Terkikisnya Keadilan Akademik

  • Bagikan
Dr Iqbal Mochtar (Pengurus PB IDI dan Ketua Forum Dokter Peduli Ketahanan Kesehatan Bangsa)

Mestinya pemerintah dan institusi terkait mendengar pendapat dan masukan mereka. Dijadikan bahan pertimbangan alternatif dan bila perlu diakomodasi. Pokok-pokok pikiran mereka bebas dari kepentingan tip proyek, dagang alat kesehatan atas bisnis farmasi. Mereka bukan kaum pragmatis, juga bukan blind loyalist. Mereka berkata apa adanya; bila benar dikatakan benar dan salah dikatakan salah. Integritas keilmiahannya tidak diragukan. Mestinya ketika mereka memiliki pandangan berbeda, mereka diajak diskusi atau debat secara ilmiah.
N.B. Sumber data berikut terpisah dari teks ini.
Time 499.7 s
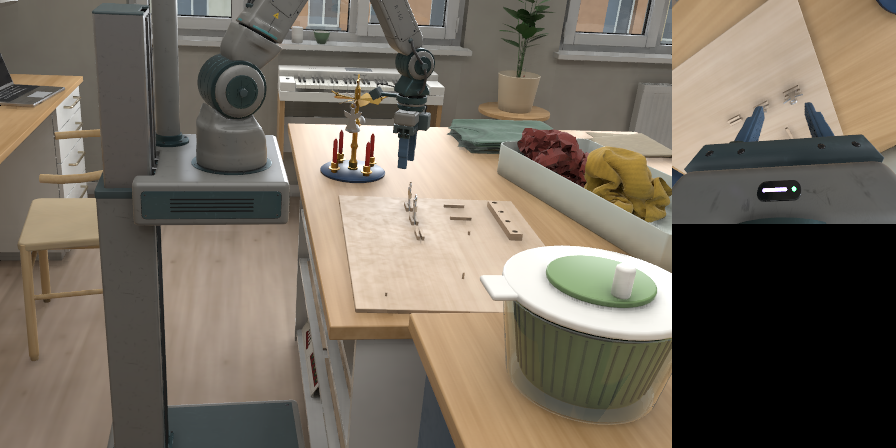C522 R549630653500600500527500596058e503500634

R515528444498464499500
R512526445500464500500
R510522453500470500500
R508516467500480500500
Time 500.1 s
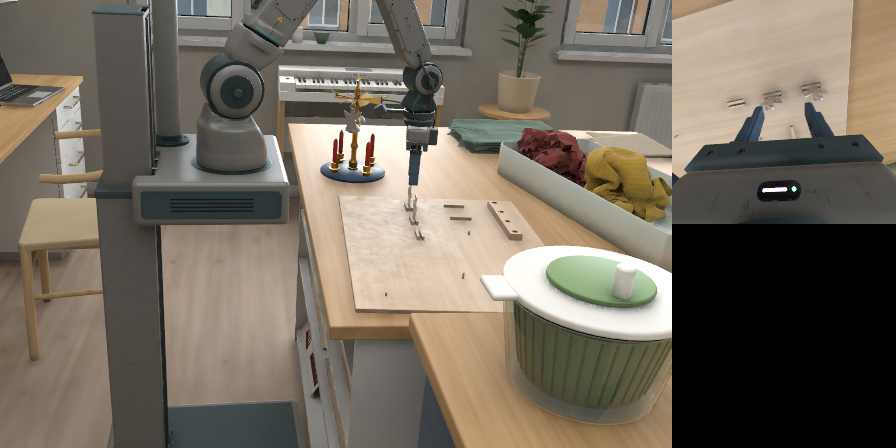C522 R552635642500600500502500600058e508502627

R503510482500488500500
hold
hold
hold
Diberi kesempatan berargumen secara bertanggungjawab. Bukan dicopot secara arogan karena kepentingan junjungan. Perguruan tinggi bukan dunia mafia.
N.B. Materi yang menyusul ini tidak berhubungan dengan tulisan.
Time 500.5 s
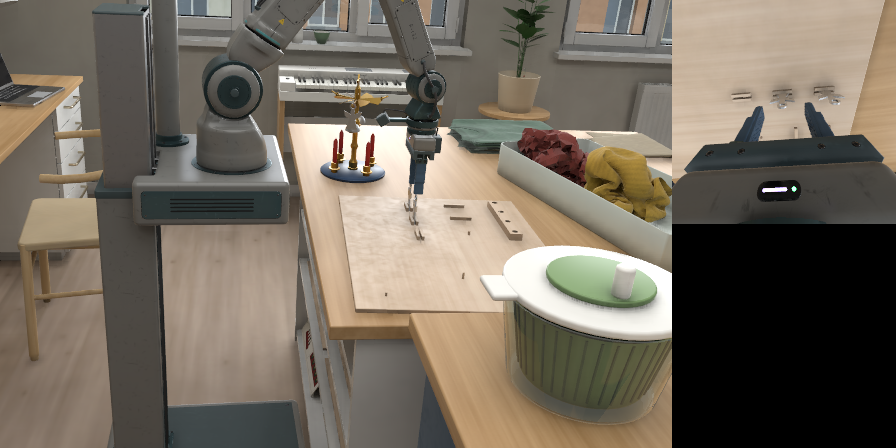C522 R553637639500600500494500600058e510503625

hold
Rektor sejatinya paham bahwa perguruan tinggi menjunjung tinggi prinsip kebebasan akademik (academic freedom). Ini mencakup kebebasan mengajar, belajar, meneliti, dan mengemukakan pendapat tanpa takut represi atau sanksi.

Juga kebebasan berpendapat (freedom of speech). Perguruan tinggi harus menjadi tempat dimana berbagai pandangan dapat diungkapkan dan didiskusikan secara terbuka. Tempat menguji perbedaan pendapat.

Juga tidak kalah penting adalah prinsip penghargaan terhadap perbedaan pendapat (respect for diverse opinions). Perguruan tinggi harus menghargai dan mengapresiasi perbedaan pendapat. Ini termasuk menciptakan lingkungan inklusif di mana setiap individu merasa dihargai dan diterima, terlepas dari latar belakang atau pandangan mereka.

Sebagai pemimpin kampus, rektor mestinya hapal mati prinsip ini. Dan mengimplementasikannya secara imparsial. Jangan justru melabrak prinsip ini. Jangan mengikis keadilan akademik dengan arogansi. Itu namanya cemen.